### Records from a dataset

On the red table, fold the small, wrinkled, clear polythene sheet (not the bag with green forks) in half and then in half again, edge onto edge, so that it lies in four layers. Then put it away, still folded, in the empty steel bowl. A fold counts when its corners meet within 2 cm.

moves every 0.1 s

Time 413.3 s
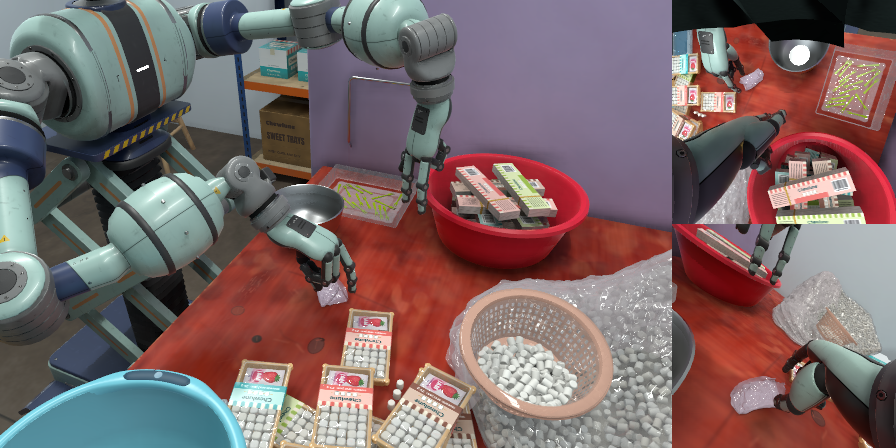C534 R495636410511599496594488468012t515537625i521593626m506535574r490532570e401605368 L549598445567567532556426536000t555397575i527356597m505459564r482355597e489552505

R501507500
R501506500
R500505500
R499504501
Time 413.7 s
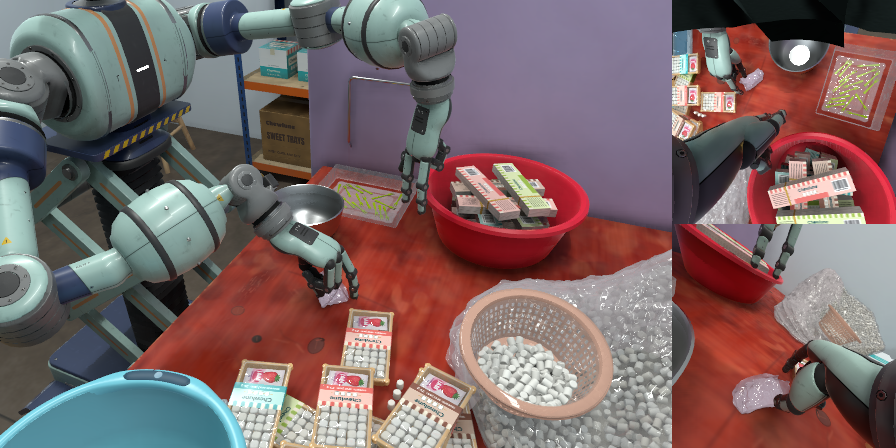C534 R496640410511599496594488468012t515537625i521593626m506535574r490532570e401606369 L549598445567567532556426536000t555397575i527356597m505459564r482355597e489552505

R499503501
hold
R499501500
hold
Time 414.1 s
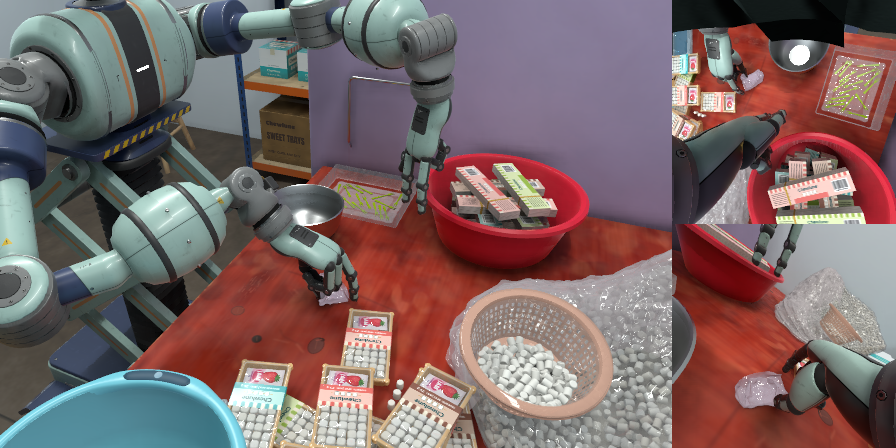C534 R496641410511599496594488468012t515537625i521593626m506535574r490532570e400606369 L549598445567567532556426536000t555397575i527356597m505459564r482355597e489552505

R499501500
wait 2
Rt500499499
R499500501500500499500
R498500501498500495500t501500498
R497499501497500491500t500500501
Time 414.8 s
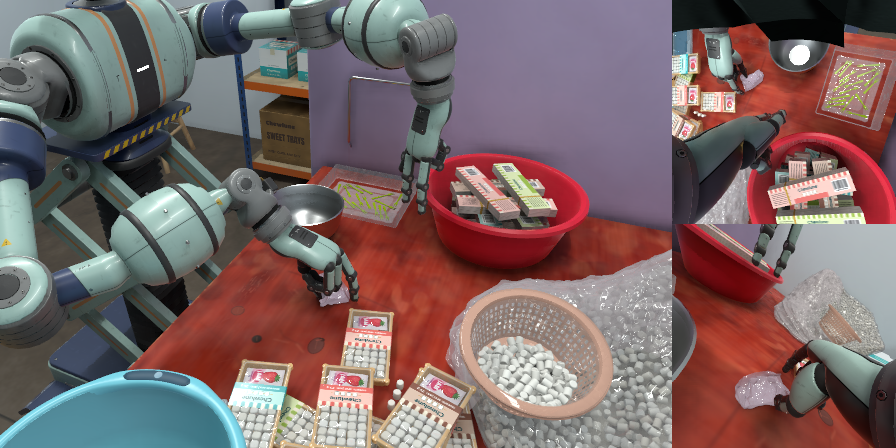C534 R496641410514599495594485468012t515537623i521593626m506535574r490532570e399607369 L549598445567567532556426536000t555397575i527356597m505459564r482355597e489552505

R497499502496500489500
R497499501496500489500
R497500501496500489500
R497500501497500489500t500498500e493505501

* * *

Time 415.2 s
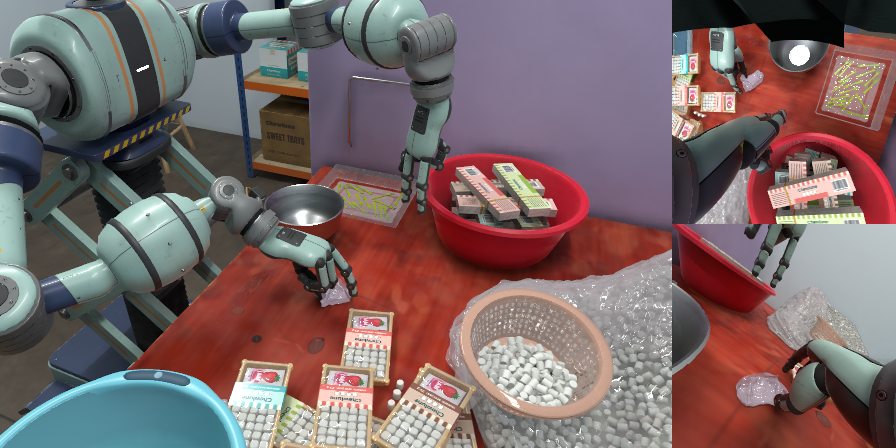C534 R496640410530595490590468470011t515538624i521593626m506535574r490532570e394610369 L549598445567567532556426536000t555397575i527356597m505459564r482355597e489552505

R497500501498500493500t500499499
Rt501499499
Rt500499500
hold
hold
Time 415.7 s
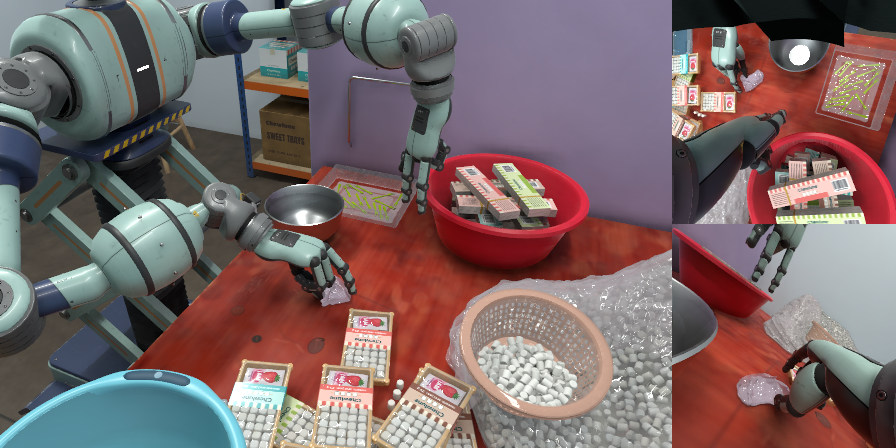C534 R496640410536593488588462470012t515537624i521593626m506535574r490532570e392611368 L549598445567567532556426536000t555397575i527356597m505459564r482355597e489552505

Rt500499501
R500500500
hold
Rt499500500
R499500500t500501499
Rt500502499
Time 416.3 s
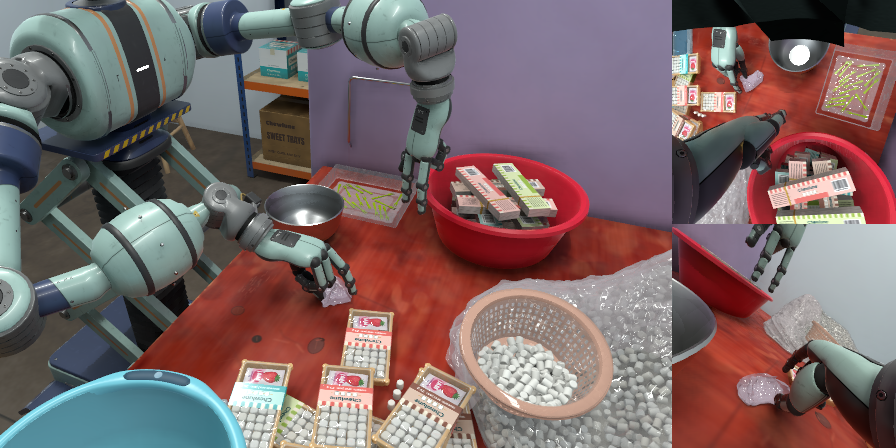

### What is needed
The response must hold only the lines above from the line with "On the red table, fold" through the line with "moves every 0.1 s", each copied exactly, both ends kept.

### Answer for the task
On the red table, fold the small, wrinkled, clear polythene sheet (not the bag with green forks) in half and then in half again, edge onto edge, so that it lies in four layers. Then put it away, still folded, in the empty steel bowl. A fold counts when its corners meet within 2 cm.

moves every 0.1 s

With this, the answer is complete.